Машина сорвалась с места и, визжа шинами, понеслась к месту преступления.

— Держи свою задницу, — сказал Кендрик.

— Все подразделения в нашей зоне должны туда прибыть, — прокричала она сквозь сирену.

— Мы приедем первыми. Что, возбудилась, вишенка?

Она постаралась сохранить суровое выражение лица.

Он присвистнул. — Первый день на работе и уже задержание. А ты счастливая.

Диспетчер продолжал сыпать по рации обновленными данными, когда Кендрик рванул руль, и машина, взвизгнув тормозами, остановилась перед домом.

Они вышли из машины. Кендрик задержался, чтобы достать дробовик. Уэнди вытащила свой «Глок», с трудом пытаясь успокоить дыхание, и, пригнувшись, побежала к входу.

Они громко постучали и сделали шаг назад.

— Полиция!

Дверь открылась, и пожилая женщина, опирающаяся на трость, жестом пригласила их войти.

— Он ушел, как только вас услышал, — сказала она.

— Куда он ушел? — спросила Уэнди.

— Наверх, — ответила женщина.

— Погоди секундочку, новенькая, — сказал Кендрик. — Мэм, вы ранены? Он вас порезал?

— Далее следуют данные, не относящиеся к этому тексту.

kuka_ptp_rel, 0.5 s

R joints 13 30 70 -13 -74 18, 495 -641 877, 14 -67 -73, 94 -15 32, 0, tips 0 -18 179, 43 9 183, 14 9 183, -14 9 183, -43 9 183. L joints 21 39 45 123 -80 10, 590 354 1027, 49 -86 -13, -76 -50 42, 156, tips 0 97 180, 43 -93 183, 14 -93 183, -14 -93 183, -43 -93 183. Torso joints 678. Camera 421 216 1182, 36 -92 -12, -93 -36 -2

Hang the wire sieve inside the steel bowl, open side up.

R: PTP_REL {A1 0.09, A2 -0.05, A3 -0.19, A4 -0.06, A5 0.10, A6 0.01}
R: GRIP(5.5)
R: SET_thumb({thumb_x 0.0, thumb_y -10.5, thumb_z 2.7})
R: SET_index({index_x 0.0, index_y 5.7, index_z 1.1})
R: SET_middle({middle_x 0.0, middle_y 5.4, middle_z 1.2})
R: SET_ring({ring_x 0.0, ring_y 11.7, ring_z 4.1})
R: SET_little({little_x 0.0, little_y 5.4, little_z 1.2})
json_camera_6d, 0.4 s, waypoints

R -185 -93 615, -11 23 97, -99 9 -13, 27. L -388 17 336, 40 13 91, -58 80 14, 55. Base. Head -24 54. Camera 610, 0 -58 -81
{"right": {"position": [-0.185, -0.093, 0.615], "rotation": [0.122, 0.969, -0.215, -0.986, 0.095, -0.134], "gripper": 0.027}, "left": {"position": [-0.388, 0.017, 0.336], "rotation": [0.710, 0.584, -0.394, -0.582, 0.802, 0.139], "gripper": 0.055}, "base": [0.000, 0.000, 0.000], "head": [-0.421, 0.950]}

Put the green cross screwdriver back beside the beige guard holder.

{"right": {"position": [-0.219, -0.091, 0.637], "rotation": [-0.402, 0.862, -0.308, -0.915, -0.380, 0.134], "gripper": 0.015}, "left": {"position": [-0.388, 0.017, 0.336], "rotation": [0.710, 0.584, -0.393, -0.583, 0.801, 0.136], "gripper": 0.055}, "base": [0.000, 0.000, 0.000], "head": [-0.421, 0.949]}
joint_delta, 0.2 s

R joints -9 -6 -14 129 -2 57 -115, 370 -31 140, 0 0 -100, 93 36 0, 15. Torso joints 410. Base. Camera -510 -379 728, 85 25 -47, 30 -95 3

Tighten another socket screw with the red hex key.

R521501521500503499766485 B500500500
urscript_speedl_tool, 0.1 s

— Он ударил мне ножом сюда. Видите?

Лицо Кендрика побагровело.

— Сейчас уже лучше. Мне не больно. Я упругая.

— Куда он пошел, мэм? — спросила Уэнди.

— Я же сказала, он ушел через потолок в свой вертолет.

За спиной у них с визгом притормозили другие машины, из которых высыпали копы.

— Пустая трата времени, — пробурчал Кендрик.

— Налить вам молока, офицер? — спросила его женщина.

Появился сержант Макэлрой, поговорил несколько минут с женщиной, сжав кулаки, и сообщил диспетчеру, что вызов ложный.

— Поздравляю, Шерлок, — сказал он, ткнув Уэнди пальцем в грудь. — Ты поймала своего первого преступника.

Остаток своего первого дня она потратила на заполнение рапорта об инциденте, в трех экземплярах.

* * *

Чистые и порозовевшие, в зеленых больничных пижамах, выжившие сидели в гостиной и с жадностью поглощали равиоли и спагетти с фрикадельками, разогретые в жестяных банках. Запивали прямо из бутылок красным вином, которое до конца света считалось довольно дорогим удовольствием. Душ смыл с них накопившийся за последние несколько дней запах страха, и они снова почувствовали себя людьми.

Когда время подошло к шести, они хором начали отсчет. Дошли до нуля, но ничего не произошло. Выжившие уставились на потолок, надежда на их лицах сменилась разочарованием.

— Облом, — сказал Тодд.

Внезапно флуоресцентные лампы заморгали, непривычно ярко.

Выжившие изумленно охнули, а потом возликовали.

— Леди и джентльмены, я принес вам цивилизацию, — сказал Сержант.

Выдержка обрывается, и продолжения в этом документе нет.